Для меня это – час пробуждения, я с испугом просыпаюсь от четырехлетнего солдатского сна и говорю себе: все, это конец, ты больше ни на один день не останешься среди этого народа. Для меня настает момент истины. Внезапно во мне остаются лишь ярость, ненависть и протест: Герман, сейчас они убили тебя, тебя из Кассино, тебя из Вестфалии, они застрелили миллионы людей, мы все стреляли, все наши руки в крови. Европа – кровавая баня, «Крепость Европа» – бойня; постепенно все тут перестреляют друг друга. Война превратилась в отвратительную бессмысленную мясорубку, такую же ужасную, как наша германская мифология: кровавое поле брани, смерть короля Этцеля, Кримхильды и Зигфрида и скорбь по Вальхалле.
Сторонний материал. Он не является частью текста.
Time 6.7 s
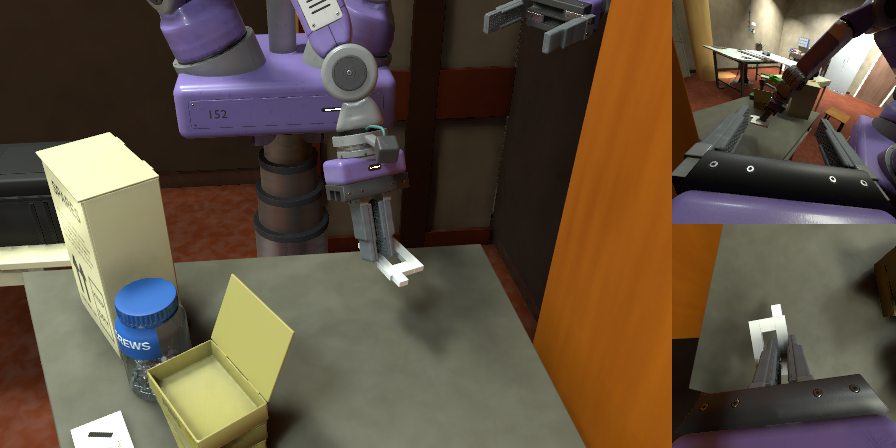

Ах, этот народ, к которому я принадлежу. Что не так с этими людьми, которые позволяют себе устраивать такие кровавые массовые убийства, которые в последнюю минуту еще расстреливают и душат, убивают и забивают до смерти своих собственных людей? Я ненавижу этот народ в его нерушимой верности Нибелунгов со стремлением к героическому величию, с суровым лицом Рихарда Вагнера, эту разбойничью шайку, этих подмастерьев мясников, которые на сцене истории, нарядившись в генералов и военных судий, разыгрывают древнюю немецкую сагу о Нибелунгах, закат богов в Люнене. Я больше не буду немцем. Я покину этот народ. Я перейду на другую сторону.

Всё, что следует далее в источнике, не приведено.